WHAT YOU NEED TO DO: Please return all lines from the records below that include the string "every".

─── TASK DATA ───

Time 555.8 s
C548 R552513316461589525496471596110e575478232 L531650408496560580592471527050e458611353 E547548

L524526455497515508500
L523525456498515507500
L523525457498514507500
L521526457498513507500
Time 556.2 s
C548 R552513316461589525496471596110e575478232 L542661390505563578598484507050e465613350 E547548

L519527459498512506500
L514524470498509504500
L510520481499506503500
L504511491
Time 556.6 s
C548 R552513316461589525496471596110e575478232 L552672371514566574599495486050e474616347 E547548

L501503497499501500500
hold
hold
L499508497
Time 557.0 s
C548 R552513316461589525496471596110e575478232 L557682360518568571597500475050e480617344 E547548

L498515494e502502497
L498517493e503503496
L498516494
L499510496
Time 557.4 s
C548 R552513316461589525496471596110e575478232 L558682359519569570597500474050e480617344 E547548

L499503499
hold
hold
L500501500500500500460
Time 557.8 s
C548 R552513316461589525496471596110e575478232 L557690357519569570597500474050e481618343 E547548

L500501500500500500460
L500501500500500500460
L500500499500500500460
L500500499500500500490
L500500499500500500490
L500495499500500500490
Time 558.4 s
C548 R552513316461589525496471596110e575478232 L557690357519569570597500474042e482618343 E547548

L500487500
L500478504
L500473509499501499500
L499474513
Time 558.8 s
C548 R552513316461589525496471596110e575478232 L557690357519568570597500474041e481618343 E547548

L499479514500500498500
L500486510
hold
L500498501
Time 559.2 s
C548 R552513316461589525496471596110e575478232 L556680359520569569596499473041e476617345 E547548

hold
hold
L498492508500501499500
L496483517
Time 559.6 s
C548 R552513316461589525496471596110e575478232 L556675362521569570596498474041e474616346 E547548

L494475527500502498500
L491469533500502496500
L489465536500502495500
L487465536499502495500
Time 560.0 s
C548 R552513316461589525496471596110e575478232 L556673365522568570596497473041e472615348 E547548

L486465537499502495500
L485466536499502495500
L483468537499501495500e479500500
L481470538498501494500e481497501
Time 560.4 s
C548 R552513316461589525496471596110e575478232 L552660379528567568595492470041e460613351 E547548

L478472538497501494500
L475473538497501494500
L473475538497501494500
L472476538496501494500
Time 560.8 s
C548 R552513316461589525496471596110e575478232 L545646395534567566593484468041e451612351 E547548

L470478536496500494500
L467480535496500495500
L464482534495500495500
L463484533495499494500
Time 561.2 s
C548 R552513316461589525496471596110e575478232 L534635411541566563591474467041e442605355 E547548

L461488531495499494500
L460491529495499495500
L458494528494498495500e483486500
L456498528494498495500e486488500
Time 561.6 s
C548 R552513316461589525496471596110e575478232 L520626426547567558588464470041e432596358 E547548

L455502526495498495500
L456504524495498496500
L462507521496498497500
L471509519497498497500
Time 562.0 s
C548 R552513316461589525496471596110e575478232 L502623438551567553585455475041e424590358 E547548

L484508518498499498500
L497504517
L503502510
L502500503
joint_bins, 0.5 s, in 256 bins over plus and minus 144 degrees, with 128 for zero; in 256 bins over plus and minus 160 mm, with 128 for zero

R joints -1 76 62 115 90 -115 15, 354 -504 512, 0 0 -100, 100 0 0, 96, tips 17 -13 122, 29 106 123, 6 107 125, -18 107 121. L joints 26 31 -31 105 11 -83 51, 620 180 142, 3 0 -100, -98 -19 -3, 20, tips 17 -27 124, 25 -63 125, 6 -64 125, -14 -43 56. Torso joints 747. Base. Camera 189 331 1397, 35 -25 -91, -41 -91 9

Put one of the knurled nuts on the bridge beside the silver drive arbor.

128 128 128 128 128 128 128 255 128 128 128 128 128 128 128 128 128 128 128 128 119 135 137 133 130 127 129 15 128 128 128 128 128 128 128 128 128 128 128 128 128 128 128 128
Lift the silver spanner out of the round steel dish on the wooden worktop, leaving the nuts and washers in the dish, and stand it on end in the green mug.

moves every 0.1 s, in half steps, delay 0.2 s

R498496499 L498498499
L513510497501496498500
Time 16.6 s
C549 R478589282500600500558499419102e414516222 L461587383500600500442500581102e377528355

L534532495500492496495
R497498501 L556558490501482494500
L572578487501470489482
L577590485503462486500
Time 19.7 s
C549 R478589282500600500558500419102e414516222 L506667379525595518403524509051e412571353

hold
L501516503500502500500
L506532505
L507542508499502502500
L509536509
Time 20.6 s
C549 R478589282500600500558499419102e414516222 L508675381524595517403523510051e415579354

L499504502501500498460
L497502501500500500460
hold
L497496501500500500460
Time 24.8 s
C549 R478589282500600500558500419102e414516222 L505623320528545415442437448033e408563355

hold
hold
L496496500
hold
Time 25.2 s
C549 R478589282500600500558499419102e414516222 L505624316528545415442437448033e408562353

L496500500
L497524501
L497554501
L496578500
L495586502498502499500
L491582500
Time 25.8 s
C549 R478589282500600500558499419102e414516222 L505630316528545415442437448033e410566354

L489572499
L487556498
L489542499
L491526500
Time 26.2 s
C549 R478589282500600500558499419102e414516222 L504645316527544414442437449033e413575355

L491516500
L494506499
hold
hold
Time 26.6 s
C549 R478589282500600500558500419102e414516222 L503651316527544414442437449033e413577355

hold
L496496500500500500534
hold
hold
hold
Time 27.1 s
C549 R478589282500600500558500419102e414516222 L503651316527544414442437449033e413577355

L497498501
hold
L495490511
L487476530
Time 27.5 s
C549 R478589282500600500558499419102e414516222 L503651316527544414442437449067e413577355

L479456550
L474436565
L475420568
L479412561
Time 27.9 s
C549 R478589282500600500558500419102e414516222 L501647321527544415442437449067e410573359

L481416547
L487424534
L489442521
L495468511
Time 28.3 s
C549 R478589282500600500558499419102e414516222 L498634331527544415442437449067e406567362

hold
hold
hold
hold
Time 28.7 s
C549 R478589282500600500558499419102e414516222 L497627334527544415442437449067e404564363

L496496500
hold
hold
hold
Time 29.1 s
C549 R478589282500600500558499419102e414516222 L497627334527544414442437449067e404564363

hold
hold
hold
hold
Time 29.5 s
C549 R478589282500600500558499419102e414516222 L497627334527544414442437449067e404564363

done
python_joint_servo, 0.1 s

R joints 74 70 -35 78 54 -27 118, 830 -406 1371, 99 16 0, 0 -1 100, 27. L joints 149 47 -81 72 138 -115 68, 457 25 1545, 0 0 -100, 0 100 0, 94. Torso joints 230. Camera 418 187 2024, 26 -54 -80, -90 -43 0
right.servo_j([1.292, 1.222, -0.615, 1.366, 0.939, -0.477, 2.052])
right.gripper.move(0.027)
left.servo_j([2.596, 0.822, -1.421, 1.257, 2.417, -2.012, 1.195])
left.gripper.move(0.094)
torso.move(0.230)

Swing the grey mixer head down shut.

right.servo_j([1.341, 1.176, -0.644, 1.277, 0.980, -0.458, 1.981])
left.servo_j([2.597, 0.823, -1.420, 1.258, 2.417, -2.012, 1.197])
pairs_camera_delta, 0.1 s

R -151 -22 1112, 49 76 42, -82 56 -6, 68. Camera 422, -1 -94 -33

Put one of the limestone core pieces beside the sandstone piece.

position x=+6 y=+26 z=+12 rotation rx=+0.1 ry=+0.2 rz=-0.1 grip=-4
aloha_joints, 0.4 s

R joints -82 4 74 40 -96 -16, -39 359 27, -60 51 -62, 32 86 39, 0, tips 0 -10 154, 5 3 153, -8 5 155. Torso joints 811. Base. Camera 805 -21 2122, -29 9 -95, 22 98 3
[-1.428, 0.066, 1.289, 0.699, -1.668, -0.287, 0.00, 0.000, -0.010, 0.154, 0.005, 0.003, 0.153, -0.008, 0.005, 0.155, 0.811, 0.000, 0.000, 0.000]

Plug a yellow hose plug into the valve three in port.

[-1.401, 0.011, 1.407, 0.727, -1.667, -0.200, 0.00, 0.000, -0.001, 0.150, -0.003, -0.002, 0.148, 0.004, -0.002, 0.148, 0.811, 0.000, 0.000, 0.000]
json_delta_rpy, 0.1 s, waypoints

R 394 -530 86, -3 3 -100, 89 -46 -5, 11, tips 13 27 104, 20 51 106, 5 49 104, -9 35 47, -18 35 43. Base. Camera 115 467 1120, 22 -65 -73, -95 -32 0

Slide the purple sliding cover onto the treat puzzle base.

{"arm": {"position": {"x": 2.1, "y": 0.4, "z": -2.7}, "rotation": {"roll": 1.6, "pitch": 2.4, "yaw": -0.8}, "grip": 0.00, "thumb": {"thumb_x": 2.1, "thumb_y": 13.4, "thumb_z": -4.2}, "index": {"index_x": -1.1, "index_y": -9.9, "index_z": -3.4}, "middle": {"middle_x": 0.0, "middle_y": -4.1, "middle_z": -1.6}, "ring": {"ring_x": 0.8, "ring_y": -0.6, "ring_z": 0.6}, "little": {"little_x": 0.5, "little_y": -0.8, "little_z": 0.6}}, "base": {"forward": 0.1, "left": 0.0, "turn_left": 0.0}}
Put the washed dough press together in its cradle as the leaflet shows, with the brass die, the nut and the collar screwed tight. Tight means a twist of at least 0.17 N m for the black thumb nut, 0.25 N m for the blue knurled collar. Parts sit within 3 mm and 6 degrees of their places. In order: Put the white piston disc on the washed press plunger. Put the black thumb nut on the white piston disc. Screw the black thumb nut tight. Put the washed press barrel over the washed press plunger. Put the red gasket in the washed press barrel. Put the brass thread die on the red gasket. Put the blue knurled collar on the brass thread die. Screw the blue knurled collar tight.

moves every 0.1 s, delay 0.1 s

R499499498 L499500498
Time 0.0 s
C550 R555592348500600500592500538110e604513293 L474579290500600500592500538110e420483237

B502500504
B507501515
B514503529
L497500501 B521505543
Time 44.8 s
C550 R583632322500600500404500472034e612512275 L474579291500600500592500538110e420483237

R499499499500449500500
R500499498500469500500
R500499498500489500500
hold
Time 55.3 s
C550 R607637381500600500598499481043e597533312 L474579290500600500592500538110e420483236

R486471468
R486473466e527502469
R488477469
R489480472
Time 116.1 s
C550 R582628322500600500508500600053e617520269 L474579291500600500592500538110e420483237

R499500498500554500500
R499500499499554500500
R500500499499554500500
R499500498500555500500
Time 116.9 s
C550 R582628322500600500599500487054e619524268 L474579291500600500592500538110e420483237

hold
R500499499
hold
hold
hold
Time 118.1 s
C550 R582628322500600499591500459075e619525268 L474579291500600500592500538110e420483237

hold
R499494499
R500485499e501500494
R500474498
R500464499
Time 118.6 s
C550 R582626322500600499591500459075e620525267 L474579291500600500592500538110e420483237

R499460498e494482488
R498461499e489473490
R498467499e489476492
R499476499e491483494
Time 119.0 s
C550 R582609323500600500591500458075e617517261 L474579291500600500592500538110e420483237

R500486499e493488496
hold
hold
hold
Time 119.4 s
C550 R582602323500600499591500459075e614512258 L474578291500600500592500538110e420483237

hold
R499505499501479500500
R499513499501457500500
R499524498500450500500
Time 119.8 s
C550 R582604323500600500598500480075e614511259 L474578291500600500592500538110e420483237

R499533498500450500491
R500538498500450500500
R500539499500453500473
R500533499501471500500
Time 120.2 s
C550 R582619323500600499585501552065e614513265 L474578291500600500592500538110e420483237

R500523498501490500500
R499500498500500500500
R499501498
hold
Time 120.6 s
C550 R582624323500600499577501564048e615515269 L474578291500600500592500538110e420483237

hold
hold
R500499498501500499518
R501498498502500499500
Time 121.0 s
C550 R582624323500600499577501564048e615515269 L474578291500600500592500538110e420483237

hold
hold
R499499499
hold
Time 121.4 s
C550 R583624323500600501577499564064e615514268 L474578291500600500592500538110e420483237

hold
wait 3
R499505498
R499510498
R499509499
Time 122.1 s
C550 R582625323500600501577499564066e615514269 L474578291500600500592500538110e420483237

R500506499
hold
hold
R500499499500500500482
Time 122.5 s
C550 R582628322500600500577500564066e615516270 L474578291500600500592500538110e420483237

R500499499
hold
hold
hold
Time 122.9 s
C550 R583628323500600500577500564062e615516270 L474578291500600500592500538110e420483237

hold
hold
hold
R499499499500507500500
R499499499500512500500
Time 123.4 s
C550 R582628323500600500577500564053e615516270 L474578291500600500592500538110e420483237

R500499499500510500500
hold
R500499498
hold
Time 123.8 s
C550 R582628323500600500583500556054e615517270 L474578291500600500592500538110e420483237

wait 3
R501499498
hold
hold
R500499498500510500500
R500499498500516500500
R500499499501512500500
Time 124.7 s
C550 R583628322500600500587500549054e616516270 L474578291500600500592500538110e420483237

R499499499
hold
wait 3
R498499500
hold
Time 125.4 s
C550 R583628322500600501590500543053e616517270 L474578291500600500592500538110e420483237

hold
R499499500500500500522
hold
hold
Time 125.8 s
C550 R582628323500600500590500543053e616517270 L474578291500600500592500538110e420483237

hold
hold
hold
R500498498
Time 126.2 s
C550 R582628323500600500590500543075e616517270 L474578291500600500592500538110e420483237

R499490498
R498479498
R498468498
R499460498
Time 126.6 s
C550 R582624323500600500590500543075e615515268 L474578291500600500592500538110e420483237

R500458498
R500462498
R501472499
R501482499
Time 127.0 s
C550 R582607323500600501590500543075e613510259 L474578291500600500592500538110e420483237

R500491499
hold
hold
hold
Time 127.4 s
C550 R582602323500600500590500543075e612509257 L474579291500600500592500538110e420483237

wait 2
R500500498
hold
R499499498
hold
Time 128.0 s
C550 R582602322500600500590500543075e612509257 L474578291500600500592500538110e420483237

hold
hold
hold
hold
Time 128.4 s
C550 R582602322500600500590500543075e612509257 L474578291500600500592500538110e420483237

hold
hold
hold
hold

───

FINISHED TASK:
moves every 0.1 s, in half steps, delay 0.2 s
moves every 0.1 s, delay 0.1 s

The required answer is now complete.